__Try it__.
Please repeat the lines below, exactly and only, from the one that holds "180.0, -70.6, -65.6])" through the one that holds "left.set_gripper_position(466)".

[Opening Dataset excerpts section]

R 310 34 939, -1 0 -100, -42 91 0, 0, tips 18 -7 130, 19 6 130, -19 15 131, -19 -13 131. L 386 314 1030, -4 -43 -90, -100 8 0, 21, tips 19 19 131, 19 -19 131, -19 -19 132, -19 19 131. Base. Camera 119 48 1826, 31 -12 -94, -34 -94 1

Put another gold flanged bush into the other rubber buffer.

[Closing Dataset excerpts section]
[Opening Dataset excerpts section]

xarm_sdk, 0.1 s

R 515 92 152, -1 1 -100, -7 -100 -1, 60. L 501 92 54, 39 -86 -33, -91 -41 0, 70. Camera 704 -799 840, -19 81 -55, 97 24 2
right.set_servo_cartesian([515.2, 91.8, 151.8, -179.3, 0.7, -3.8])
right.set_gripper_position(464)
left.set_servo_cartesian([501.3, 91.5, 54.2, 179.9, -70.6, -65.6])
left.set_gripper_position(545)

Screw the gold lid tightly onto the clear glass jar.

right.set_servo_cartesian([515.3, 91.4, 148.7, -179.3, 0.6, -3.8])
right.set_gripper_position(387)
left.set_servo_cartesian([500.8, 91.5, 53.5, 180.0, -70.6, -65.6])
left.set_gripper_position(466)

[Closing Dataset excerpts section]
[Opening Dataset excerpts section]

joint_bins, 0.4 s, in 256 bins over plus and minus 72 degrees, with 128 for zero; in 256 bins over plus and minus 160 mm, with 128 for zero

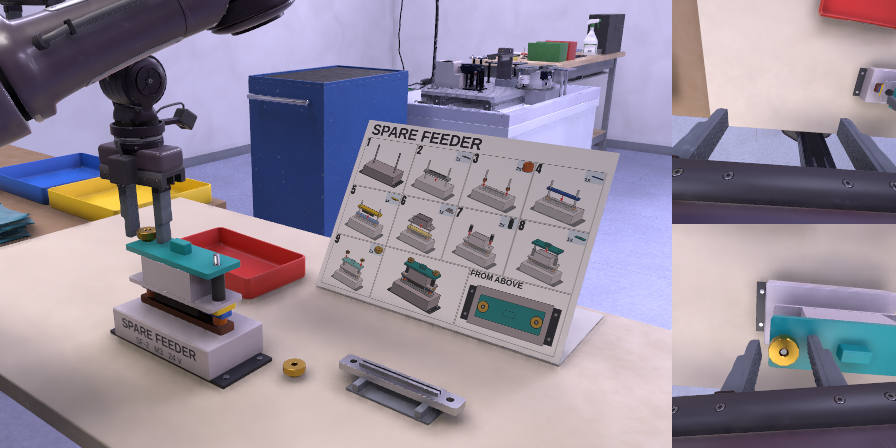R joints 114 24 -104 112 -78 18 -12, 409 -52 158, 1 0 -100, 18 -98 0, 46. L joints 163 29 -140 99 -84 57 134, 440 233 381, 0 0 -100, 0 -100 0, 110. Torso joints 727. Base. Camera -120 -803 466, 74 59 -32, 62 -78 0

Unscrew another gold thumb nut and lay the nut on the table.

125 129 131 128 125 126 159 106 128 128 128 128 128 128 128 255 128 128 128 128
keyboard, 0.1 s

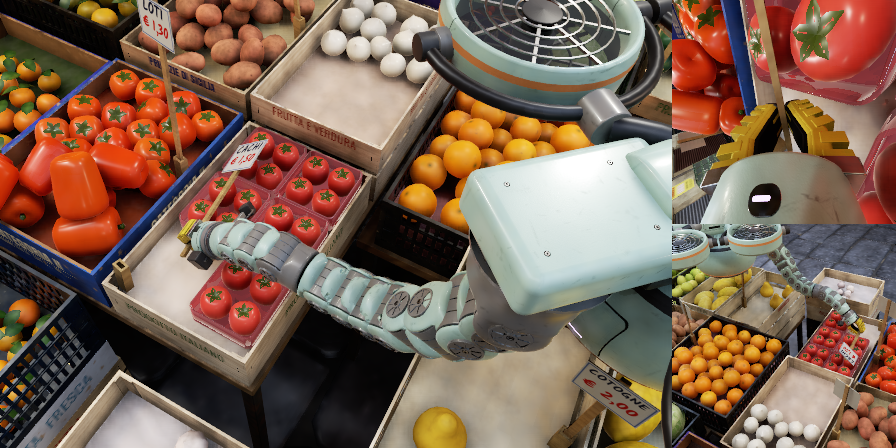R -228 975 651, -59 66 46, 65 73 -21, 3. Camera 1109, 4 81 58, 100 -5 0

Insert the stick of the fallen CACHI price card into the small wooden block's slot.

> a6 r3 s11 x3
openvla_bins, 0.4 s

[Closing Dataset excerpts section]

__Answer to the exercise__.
left.set_servo_cartesian([500.8, 91.5, 53.5, 180.0, -70.6, -65.6])
left.set_gripper_position(466)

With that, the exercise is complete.